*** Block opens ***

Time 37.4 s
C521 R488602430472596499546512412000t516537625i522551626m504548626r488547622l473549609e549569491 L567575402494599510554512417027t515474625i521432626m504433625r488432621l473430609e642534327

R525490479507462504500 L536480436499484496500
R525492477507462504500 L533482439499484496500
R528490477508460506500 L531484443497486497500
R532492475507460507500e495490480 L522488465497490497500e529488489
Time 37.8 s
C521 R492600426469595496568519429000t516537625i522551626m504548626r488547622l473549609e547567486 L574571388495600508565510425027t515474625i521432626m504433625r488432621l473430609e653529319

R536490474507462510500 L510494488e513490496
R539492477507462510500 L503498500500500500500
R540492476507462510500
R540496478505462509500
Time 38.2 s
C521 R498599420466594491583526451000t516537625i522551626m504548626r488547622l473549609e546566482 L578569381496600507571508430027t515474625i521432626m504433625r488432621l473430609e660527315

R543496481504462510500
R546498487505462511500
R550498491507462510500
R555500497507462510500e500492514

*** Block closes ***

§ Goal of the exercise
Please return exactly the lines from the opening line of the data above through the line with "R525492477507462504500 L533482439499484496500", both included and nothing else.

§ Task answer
Time 37.4 s
C521 R488602430472596499546512412000t516537625i522551626m504548626r488547622l473549609e549569491 L567575402494599510554512417027t515474625i521432626m504433625r488432621l473430609e642534327

R525490479507462504500 L536480436499484496500
R525492477507462504500 L533482439499484496500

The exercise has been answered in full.